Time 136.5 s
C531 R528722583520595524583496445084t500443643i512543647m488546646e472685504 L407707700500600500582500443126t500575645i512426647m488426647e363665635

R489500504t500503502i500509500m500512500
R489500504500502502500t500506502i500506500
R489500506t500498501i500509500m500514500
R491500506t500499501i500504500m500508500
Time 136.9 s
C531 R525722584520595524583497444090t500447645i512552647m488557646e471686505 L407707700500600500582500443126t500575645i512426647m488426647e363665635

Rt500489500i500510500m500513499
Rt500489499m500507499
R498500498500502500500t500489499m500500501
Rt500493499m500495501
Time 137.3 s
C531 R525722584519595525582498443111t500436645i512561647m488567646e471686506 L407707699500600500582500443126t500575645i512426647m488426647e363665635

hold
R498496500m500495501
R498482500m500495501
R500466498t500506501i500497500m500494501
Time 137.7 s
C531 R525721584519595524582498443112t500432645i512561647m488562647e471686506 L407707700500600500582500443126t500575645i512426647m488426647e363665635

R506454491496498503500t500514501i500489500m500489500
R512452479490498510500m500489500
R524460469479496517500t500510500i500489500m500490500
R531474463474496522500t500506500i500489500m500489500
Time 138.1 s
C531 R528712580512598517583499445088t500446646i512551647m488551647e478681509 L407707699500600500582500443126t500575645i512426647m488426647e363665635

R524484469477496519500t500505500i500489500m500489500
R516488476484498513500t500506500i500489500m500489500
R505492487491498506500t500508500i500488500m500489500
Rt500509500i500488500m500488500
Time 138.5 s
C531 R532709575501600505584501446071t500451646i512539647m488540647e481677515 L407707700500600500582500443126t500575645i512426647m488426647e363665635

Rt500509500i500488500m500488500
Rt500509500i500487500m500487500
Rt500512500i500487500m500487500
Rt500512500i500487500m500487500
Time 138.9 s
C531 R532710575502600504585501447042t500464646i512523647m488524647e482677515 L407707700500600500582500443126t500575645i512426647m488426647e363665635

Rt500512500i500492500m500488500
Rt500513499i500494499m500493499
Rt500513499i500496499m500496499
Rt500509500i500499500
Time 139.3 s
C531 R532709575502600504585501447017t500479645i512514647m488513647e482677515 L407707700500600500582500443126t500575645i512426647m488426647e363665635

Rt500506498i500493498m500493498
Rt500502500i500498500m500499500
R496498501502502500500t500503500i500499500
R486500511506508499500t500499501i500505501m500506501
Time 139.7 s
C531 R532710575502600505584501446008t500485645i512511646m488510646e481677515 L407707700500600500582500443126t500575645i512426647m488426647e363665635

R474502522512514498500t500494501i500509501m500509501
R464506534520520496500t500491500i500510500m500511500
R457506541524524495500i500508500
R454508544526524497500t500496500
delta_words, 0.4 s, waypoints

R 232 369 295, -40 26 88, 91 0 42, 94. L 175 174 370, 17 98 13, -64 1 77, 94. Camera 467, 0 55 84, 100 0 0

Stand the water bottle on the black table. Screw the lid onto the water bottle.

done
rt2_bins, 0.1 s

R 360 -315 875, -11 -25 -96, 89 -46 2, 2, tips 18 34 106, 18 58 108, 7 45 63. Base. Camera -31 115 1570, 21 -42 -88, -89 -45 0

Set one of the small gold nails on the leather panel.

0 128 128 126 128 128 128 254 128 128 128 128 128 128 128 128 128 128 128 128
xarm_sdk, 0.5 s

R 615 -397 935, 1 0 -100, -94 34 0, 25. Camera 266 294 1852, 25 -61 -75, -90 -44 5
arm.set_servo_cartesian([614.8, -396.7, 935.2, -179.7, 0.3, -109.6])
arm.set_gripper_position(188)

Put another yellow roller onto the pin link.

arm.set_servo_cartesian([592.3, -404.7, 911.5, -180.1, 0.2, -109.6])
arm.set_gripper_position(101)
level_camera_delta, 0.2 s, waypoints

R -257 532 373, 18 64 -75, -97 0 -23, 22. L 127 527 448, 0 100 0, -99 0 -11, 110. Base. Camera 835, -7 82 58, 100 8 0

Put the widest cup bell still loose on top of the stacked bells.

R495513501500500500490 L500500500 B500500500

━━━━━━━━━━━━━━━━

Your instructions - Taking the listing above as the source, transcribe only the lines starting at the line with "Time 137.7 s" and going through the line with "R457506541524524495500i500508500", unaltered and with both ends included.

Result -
Time 137.7 s
C531 R525721584519595524582498443112t500432645i512561647m488562647e471686506 L407707700500600500582500443126t500575645i512426647m488426647e363665635

R506454491496498503500t500514501i500489500m500489500
R512452479490498510500m500489500
R524460469479496517500t500510500i500489500m500490500
R531474463474496522500t500506500i500489500m500489500
Time 138.1 s
C531 R528712580512598517583499445088t500446646i512551647m488551647e478681509 L407707699500600500582500443126t500575645i512426647m488426647e363665635

R524484469477496519500t500505500i500489500m500489500
R516488476484498513500t500506500i500489500m500489500
R505492487491498506500t500508500i500488500m500489500
Rt500509500i500488500m500488500
Time 138.5 s
C531 R532709575501600505584501446071t500451646i512539647m488540647e481677515 L407707700500600500582500443126t500575645i512426647m488426647e363665635

Rt500509500i500488500m500488500
Rt500509500i500487500m500487500
Rt500512500i500487500m500487500
Rt500512500i500487500m500487500
Time 138.9 s
C531 R532710575502600504585501447042t500464646i512523647m488524647e482677515 L407707700500600500582500443126t500575645i512426647m488426647e363665635

Rt500512500i500492500m500488500
Rt500513499i500494499m500493499
Rt500513499i500496499m500496499
Rt500509500i500499500
Time 139.3 s
C531 R532709575502600504585501447017t500479645i512514647m488513647e482677515 L407707700500600500582500443126t500575645i512426647m488426647e363665635

Rt500506498i500493498m500493498
Rt500502500i500498500m500499500
R496498501502502500500t500503500i500499500
R486500511506508499500t500499501i500505501m500506501
Time 139.7 s
C531 R532710575502600505584501446008t500485645i512511646m488510646e481677515 L407707700500600500582500443126t500575645i512426647m488426647e363665635

R474502522512514498500t500494501i500509501m500509501
R464506534520520496500t500491500i500510500m500511500
R457506541524524495500i500508500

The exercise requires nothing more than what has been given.